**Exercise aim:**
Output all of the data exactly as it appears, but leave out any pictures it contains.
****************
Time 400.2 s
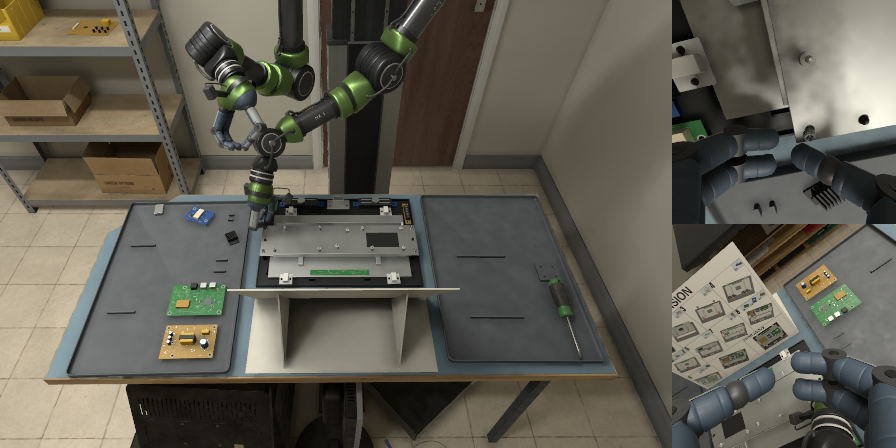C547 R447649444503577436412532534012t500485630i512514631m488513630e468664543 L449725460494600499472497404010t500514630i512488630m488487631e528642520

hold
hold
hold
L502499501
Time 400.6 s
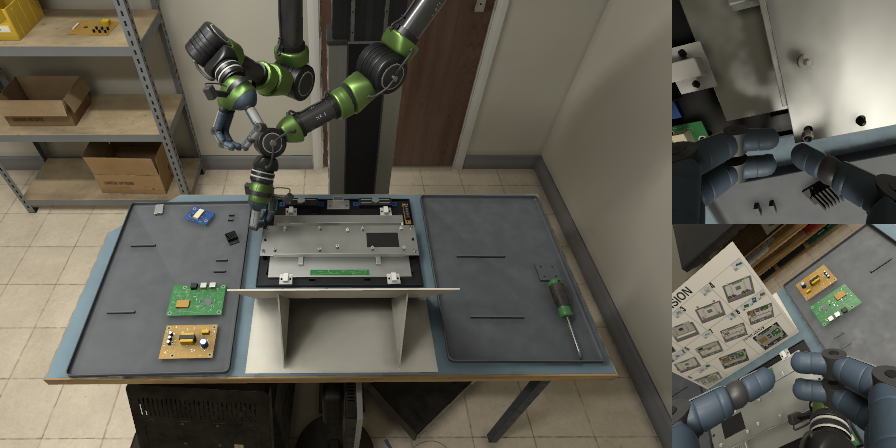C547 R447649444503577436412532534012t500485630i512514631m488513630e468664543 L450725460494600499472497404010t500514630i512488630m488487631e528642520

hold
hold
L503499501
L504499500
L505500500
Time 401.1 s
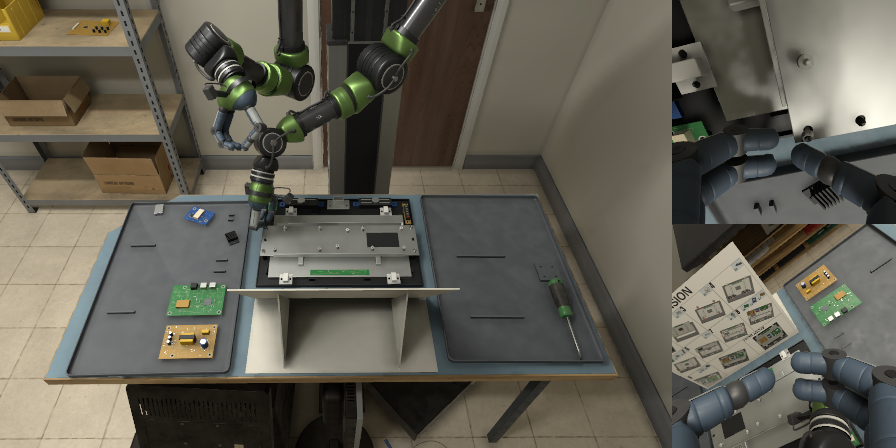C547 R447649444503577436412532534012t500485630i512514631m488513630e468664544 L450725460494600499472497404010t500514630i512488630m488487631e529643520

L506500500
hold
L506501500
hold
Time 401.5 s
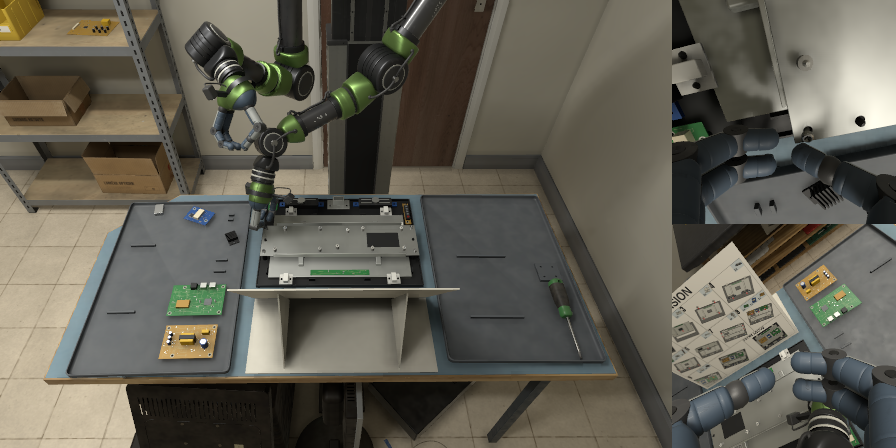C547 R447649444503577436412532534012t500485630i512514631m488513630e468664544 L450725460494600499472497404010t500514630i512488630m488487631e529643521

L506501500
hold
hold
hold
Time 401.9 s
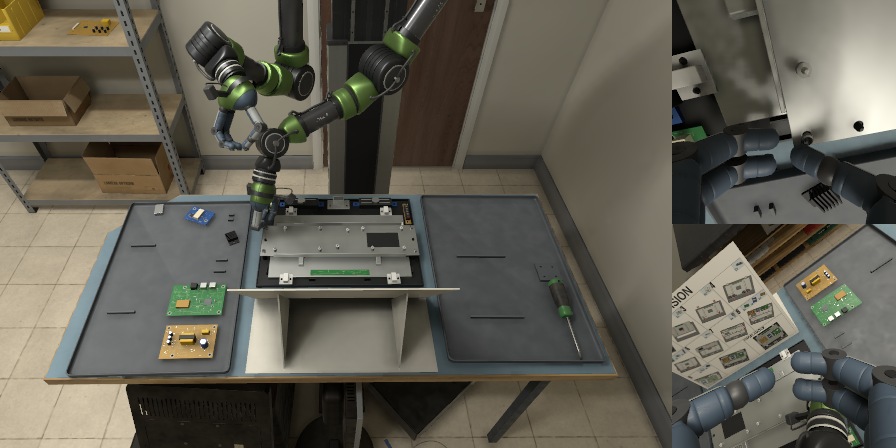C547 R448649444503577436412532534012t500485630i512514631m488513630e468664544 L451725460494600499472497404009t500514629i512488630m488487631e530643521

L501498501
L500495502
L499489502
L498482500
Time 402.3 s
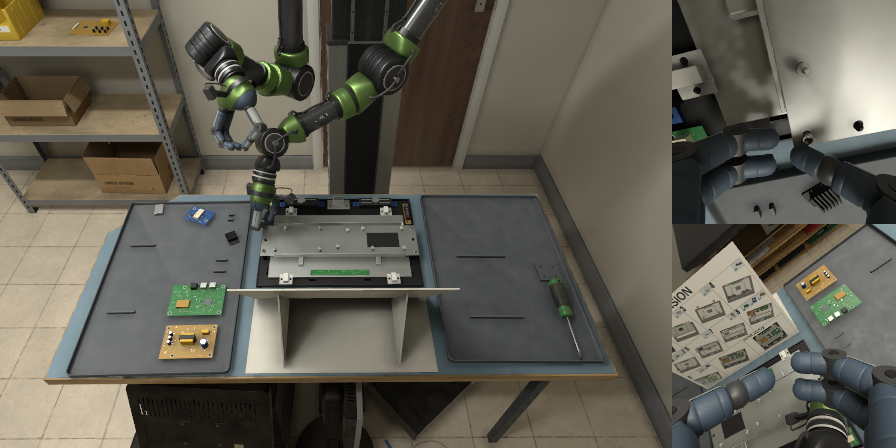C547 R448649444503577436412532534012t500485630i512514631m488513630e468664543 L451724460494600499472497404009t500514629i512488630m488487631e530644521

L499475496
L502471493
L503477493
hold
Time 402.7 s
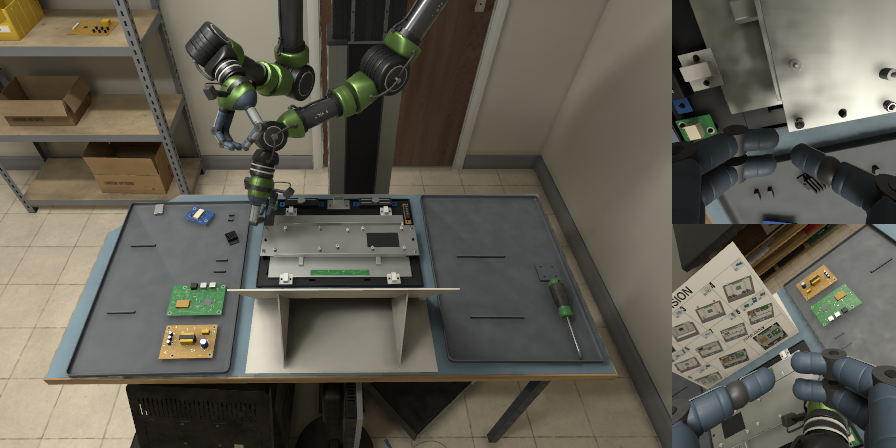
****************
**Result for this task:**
Time 400.2 s
C547 R447649444503577436412532534012t500485630i512514631m488513630e468664543 L449725460494600499472497404010t500514630i512488630m488487631e528642520

hold
hold
hold
L502499501
Time 400.6 s
C547 R447649444503577436412532534012t500485630i512514631m488513630e468664543 L450725460494600499472497404010t500514630i512488630m488487631e528642520

hold
hold
L503499501
L504499500
L505500500
Time 401.1 s
C547 R447649444503577436412532534012t500485630i512514631m488513630e468664544 L450725460494600499472497404010t500514630i512488630m488487631e529643520

L506500500
hold
L506501500
hold
Time 401.5 s
C547 R447649444503577436412532534012t500485630i512514631m488513630e468664544 L450725460494600499472497404010t500514630i512488630m488487631e529643521

L506501500
hold
hold
hold
Time 401.9 s
C547 R448649444503577436412532534012t500485630i512514631m488513630e468664544 L451725460494600499472497404009t500514629i512488630m488487631e530643521

L501498501
L500495502
L499489502
L498482500
Time 402.3 s
C547 R448649444503577436412532534012t500485630i512514631m488513630e468664543 L451724460494600499472497404009t500514629i512488630m488487631e530644521

L499475496
L502471493
L503477493
hold
Time 402.7 s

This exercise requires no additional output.